A few guiding principles:

  • Life is too short to read long books. All of these can be finished within a month, and I put a * by the ones you can read in days.
  • I learned from my dad to put down books if I’m not into them. These are books I found deep, genuine pleasure in reading.

The List

The Glass Castle — Jeannette Walls. This book is the standout recommendation on my list. I picked it off the shelf of my local library on a whim last year, and my goodness — I could not put it down. Walls writes about her unconventional family in short, memorable chapters — each one documenting a different home (AZ, CA, VA, NY) or experience. One year later and I still can’t get her characters out of my head. A dazzling tale — my family also loved this one on audiobook.

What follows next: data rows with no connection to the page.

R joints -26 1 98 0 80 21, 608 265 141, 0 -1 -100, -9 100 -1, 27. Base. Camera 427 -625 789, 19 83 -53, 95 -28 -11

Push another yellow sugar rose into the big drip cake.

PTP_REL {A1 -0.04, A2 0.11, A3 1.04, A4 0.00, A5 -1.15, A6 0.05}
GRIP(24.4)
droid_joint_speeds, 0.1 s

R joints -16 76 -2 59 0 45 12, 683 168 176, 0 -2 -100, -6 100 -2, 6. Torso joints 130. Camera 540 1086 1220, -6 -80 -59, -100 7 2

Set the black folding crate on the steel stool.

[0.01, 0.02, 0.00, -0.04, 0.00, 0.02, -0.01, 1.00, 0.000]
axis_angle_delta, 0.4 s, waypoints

North of Normal — Cea Sunrise Person. After reading “The Glass Castle,” I looked around for other books about unconventional childhoods, and this book proved just as remarkable. Person first lived with her extended family in the wilderness, and later out of a truck and in shabby apartments with her mother. Her childhood was full of direct exposure to drugs, sex, and irresponsible adults — it’s amazing she made it out to become a healthy adult.

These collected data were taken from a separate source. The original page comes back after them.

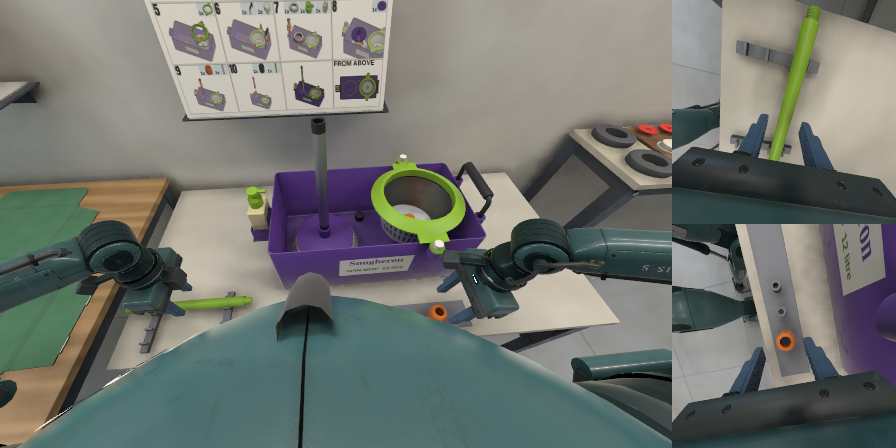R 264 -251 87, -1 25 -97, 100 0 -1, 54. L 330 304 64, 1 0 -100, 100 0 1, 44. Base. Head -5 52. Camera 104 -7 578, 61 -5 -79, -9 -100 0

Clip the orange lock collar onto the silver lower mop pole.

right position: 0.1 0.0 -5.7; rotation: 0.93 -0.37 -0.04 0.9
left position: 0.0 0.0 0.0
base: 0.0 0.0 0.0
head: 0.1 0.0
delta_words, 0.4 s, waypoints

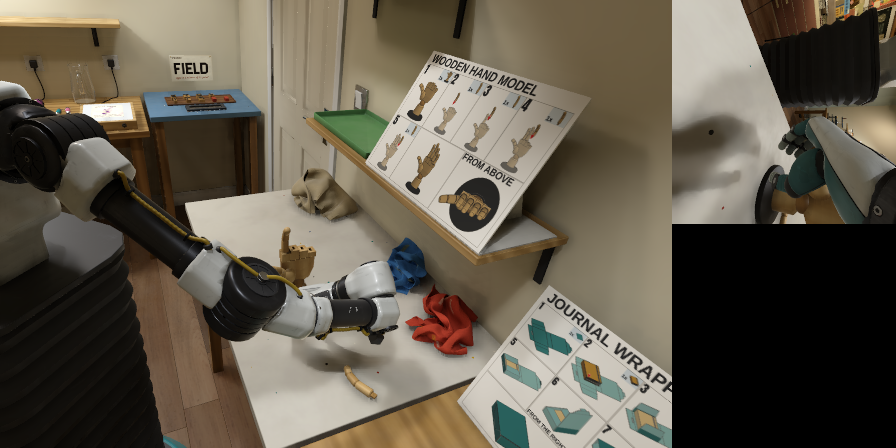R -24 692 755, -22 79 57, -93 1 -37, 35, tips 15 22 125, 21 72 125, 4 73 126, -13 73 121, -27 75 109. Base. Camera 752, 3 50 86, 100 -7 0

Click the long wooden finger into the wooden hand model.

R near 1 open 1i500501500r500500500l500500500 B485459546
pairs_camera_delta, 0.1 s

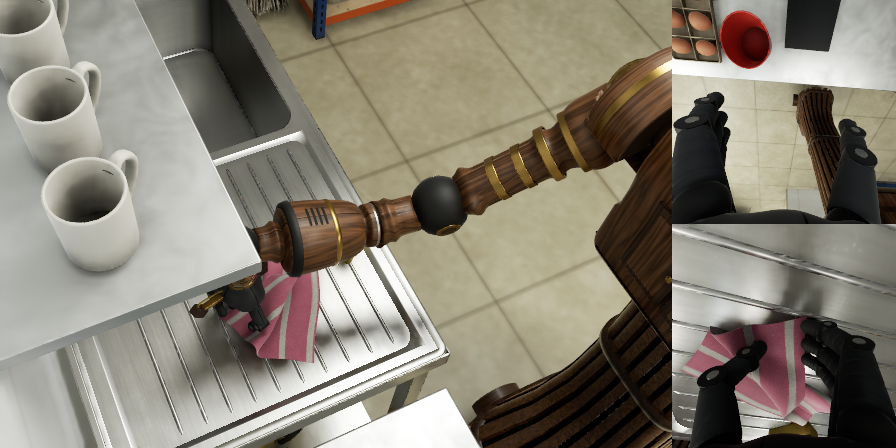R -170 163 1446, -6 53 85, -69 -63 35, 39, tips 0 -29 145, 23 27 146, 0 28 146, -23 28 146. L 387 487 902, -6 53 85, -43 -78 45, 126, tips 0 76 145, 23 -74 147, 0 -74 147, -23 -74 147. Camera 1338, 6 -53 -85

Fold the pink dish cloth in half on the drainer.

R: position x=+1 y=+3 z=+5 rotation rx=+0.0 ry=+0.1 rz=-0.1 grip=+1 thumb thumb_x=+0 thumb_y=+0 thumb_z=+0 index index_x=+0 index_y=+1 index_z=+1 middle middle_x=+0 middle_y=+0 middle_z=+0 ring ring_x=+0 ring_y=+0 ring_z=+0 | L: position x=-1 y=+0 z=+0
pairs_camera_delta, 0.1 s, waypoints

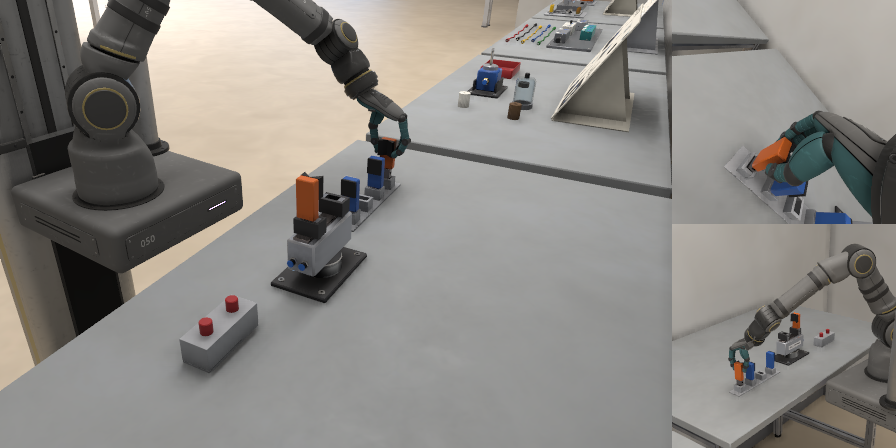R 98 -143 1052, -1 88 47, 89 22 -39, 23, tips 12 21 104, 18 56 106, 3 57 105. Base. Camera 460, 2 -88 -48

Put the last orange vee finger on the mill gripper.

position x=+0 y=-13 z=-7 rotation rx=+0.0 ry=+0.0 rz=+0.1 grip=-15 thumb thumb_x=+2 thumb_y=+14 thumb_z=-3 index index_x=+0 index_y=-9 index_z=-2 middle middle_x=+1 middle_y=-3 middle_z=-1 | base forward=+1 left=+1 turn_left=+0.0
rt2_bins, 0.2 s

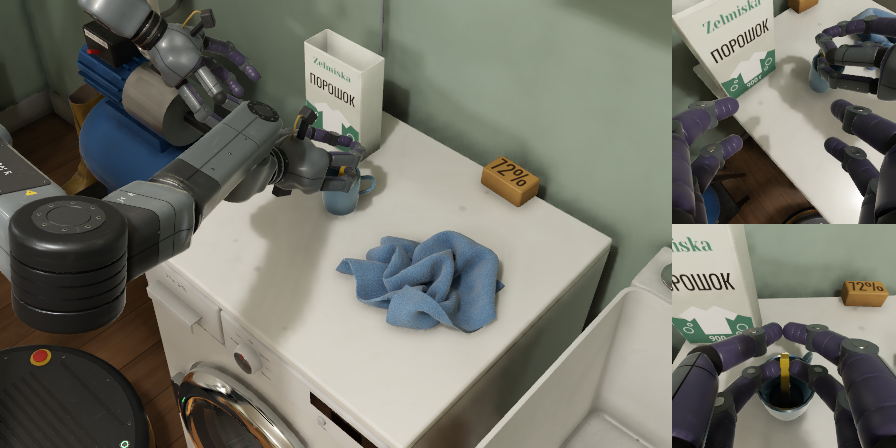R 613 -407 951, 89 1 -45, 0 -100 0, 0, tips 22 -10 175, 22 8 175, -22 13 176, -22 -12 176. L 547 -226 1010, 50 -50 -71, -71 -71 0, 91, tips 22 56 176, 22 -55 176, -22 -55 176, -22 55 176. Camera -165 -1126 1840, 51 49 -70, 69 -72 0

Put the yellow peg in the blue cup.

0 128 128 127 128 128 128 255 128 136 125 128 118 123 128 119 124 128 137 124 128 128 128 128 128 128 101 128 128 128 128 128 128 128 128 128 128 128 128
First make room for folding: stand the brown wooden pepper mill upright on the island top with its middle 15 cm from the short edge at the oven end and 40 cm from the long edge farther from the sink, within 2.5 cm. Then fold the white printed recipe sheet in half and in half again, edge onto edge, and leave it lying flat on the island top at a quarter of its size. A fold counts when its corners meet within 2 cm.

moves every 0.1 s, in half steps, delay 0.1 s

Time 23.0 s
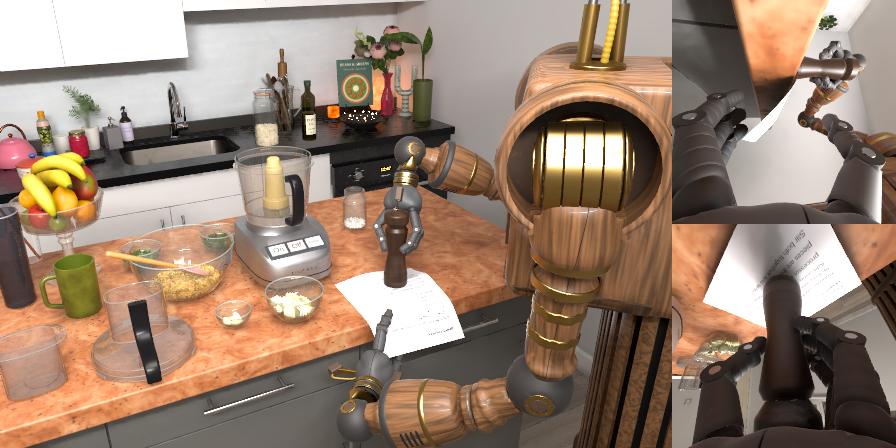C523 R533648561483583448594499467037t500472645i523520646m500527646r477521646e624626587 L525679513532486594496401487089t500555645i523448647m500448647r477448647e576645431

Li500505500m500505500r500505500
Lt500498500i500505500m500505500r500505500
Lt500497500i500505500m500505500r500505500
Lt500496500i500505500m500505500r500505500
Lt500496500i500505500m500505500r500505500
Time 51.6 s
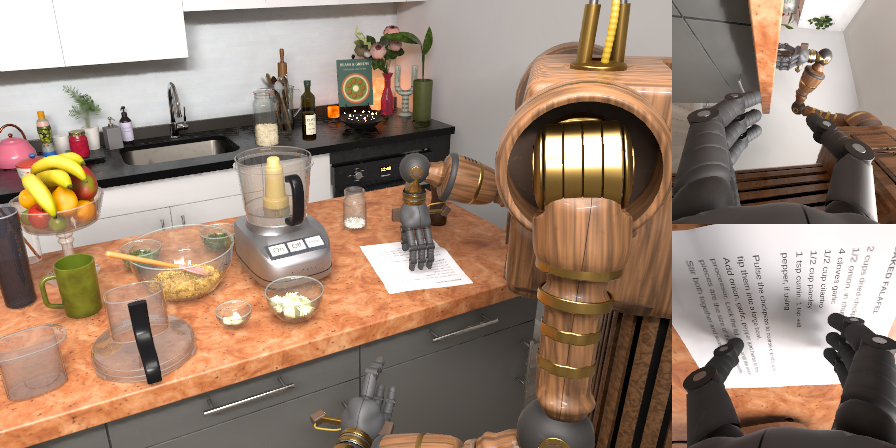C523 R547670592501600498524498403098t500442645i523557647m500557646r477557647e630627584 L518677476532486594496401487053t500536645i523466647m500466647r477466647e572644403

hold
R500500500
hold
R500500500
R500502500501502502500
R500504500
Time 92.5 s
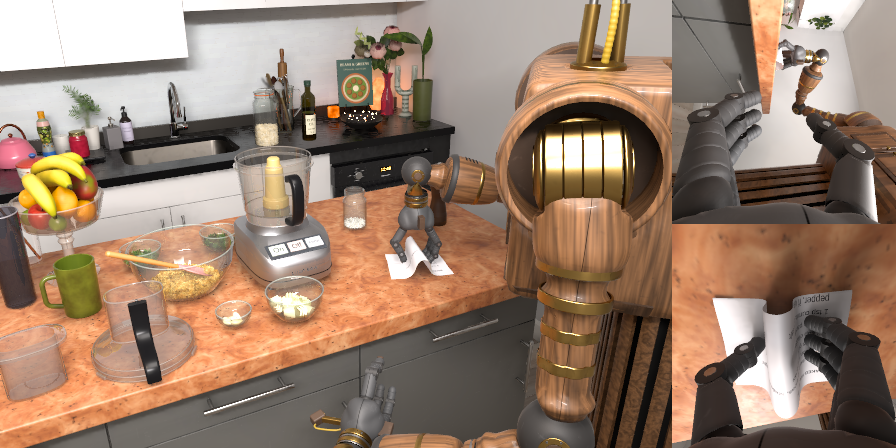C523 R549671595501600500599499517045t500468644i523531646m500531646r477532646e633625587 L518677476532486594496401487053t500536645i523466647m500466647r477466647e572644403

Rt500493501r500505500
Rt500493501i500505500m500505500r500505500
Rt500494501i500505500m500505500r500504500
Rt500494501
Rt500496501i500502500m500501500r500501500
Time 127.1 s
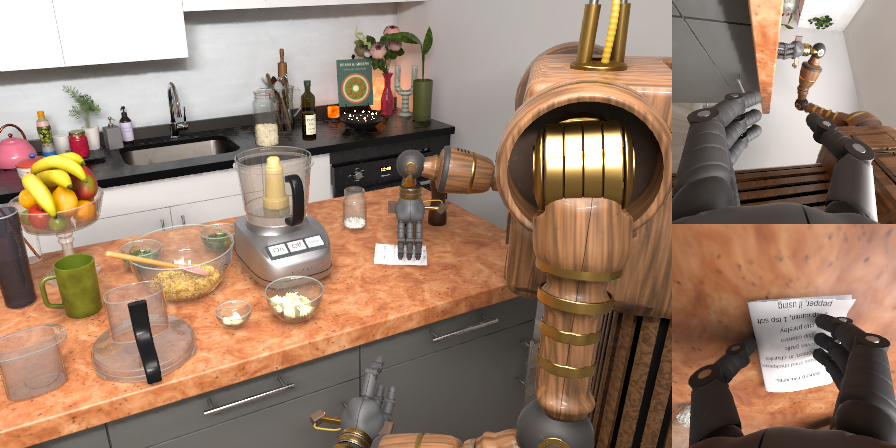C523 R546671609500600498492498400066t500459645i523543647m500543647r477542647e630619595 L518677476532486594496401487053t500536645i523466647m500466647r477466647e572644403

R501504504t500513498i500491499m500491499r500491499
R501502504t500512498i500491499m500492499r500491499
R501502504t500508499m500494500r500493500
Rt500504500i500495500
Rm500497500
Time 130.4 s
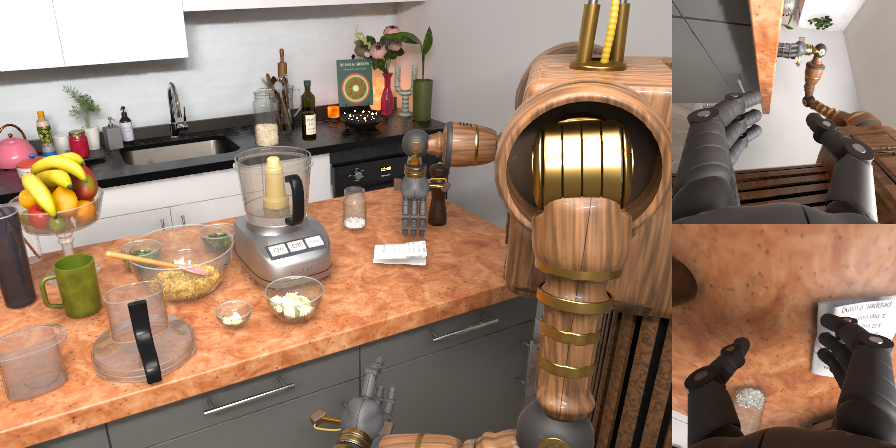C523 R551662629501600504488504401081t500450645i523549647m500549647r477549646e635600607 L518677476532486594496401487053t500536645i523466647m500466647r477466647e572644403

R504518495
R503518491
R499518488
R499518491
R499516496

The Color of Water — James McBride. My long-time friend Romel first recommended this book to me, and I later taught it to my 10th graders when I was a high school teacher. The book juxtaposes the author’s childhood growing up black in NYC against the backdrop of his white mother’s orthodox Jewish upbringing in Virginia. McBride’s mother is a fascinating character — her strength and perseverance in escaping a troubled childhood to raise twelve children while mostly by herself and while working a job (!) is simply amazing. When I’m tired dealing with my own kids, I will think of her and get a little perspective.

Barrio Boy — Ernesto Galarza. This is another book I read with my 10th graders, and though most students didn’t love it (a bit dry for them), I adored it. It has marvelous descriptions of people and their places — there are meticulous descriptions of daily life in the tiny Mexican mountain village where he was born and the dense urban neighborhood (“barrio”) in Sacramento where his family landed in the US. I sometimes wonder if this played a sub-conscious role in my getting into the field of urban planning.

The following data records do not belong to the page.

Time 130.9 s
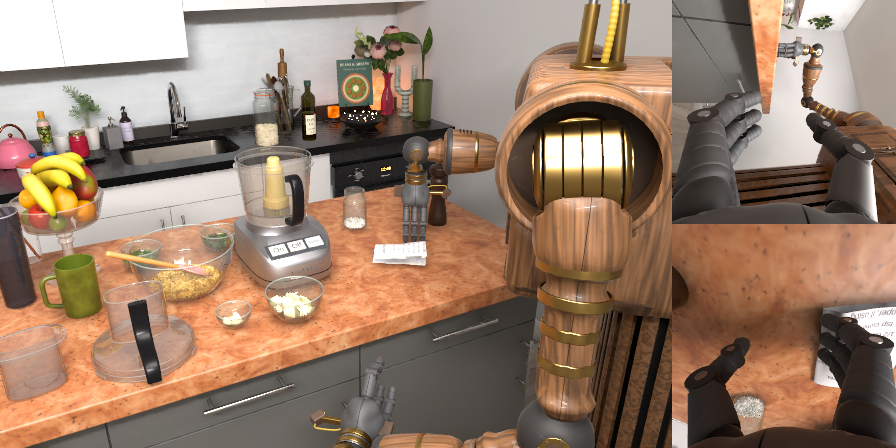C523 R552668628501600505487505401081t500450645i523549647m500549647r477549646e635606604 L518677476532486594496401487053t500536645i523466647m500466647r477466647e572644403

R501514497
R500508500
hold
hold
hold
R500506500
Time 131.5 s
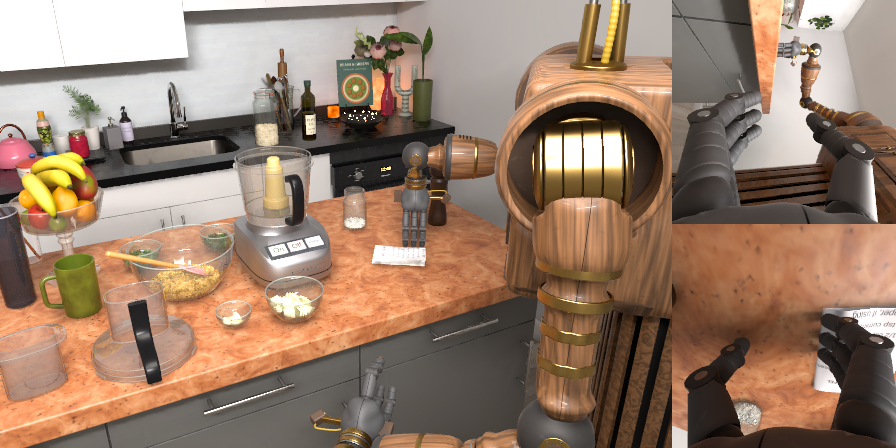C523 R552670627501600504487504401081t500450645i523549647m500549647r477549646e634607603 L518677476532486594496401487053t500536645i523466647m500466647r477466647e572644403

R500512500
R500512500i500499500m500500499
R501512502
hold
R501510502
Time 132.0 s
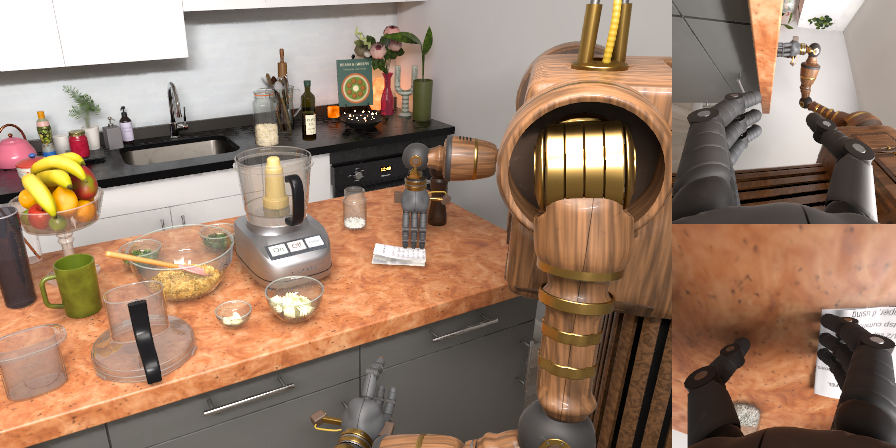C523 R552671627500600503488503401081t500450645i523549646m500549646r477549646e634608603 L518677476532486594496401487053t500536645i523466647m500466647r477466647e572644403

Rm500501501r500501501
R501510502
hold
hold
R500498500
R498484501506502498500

Paris to the Moon — Adam Gopnick + Italian Neighbors — Tim Parks. Both of these books are primarily about places. “Paris to the Moon” is about an American writer’s life in Paris with his wife and small child, while “Italian Neighbors” is about an English writer’s first year living in a tiny Italian town. Gopnik and Parks are excellent writers who capture all the interesting people, humorous experiences, and cultural idiosyncrasies of their new surroundings.

To read each book is to disappear into these places — they are perfect books for just dipping into a few times a week and not having to worry about remembering the plot. I should also put in a nod here to the charming memoir/travel/food hybrid book Eating Rome, by the American author Elizabeth Minchilli, who lives in Rome. That book also has recipes, so it’s hard to categorize. But it’s great!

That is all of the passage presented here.